Some objects in an environment may simultaneously have one or more portions that may be represented by densely located voxels and one or more portions that may be represented by sparsely located voxels. For example, as shown in the example 126, the voxels representing the body of the forklift 112 may be densely located at the space indicated as dense occupied voxels 132, while the voxels representing the protrusions 114 (forks of the forklift 112) may be sparsely located at the space indicated as sparse occupied voxels 134.
At operation 142, the system may determine a loss for individual voxels of the voxelized training dataset received at operation 102. In examples, the system may initially determine an occupancy probability for individual voxels in the training dataset, for example, based on sensor data represented by the individual voxel. The system may then use the ground truth data received and/or determined at operation 102, which may include occupancy labels corresponding to the individual voxels, to determine a loss for the individual voxels. In examples, this system may determine the MSE between the occupancy probability for the individual voxels and the corresponding ground truth data as the loss for the individual voxels.

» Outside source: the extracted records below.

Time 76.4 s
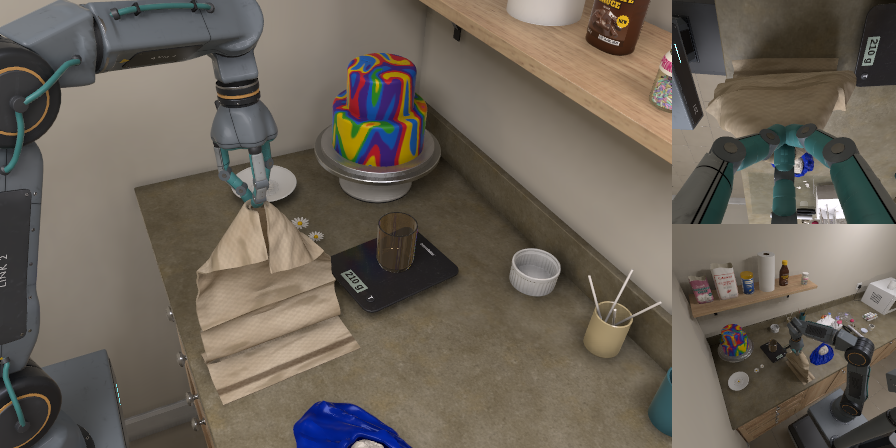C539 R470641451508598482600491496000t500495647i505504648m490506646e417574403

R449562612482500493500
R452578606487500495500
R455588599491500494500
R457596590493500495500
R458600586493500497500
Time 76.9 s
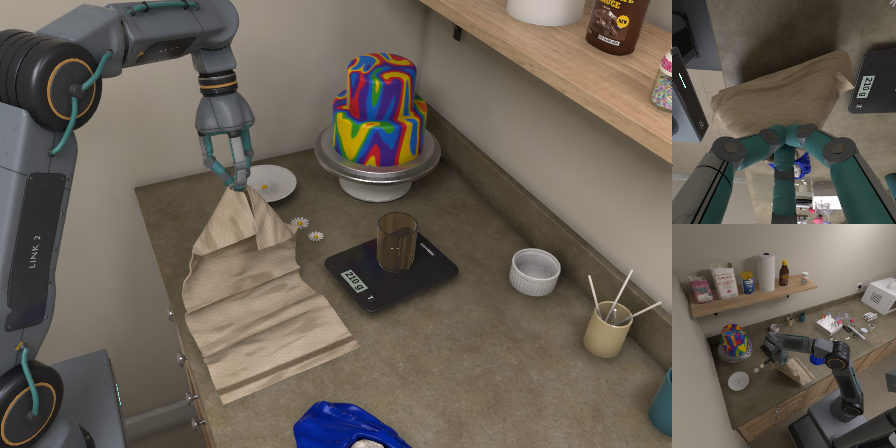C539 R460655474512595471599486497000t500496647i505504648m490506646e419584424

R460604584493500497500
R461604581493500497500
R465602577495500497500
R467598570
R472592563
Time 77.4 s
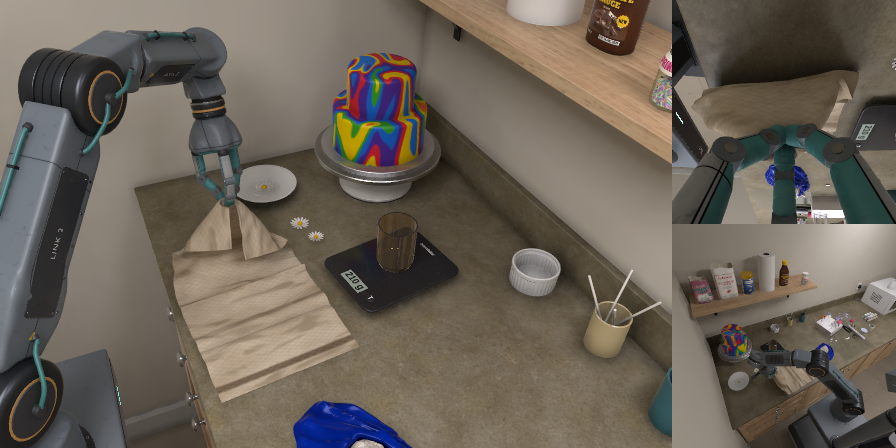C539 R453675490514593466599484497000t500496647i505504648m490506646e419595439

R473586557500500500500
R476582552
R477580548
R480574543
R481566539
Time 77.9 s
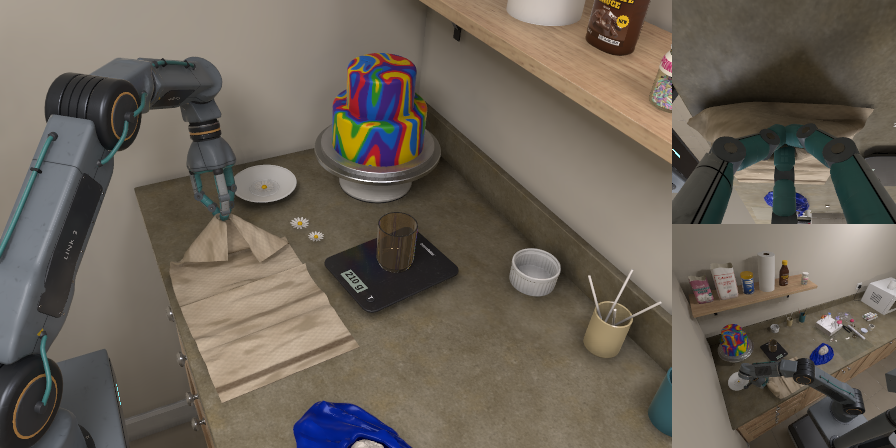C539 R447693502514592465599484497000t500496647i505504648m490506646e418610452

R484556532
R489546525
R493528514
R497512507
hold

At operation 144, the system may use the determined weights to adjust the loss at the individual occupied voxels (if a non-zero weight is to be applied). This may include generating an updated loss-adjusted training dataset or modifying the training dataset to update the loss values for the individual voxels.
At operation 146, the system may use the loss-adjusted training dataset to train a machine-learned object detection model to determine occupancy and/or labels for voxels in a dataset. In examples, the system may further train a model to determine detection boxes, contours, or other indications of extents of objects detected in a dataset. The model may be trained to perform such determinations based on clustering of voxels and determining voxel associations based on sensor data and other voxel data, such as direction, velocity, acceleration, etc.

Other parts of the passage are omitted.